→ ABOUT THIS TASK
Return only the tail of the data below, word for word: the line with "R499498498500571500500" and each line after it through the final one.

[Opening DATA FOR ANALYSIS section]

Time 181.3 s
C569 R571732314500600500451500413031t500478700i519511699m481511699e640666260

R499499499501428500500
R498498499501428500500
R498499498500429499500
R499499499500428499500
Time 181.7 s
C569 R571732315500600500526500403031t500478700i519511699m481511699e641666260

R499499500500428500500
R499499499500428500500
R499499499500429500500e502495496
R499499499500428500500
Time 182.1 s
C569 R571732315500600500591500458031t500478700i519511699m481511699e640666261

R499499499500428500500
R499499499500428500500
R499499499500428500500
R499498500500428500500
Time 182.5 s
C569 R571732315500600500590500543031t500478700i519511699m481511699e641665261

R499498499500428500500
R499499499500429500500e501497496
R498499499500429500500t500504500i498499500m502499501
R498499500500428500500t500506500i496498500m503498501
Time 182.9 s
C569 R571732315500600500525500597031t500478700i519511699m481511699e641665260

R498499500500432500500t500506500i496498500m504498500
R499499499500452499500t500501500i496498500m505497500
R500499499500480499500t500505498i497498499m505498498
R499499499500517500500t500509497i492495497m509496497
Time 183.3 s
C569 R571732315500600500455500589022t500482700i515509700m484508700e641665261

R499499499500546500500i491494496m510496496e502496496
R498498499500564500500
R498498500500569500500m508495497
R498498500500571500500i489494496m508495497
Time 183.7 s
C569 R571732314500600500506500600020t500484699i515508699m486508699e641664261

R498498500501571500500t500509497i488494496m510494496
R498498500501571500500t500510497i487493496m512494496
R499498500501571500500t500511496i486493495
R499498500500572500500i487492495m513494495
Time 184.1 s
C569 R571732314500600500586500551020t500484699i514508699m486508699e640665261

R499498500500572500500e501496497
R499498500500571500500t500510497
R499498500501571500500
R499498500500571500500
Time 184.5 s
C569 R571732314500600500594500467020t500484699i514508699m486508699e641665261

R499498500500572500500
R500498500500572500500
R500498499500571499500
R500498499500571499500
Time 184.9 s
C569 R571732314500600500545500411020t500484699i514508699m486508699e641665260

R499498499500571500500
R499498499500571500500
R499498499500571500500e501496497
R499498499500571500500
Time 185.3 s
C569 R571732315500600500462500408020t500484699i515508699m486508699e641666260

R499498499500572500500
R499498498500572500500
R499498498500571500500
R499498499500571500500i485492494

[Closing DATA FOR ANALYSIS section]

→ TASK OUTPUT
R499498498500571500500
R499498499500571500500i485492494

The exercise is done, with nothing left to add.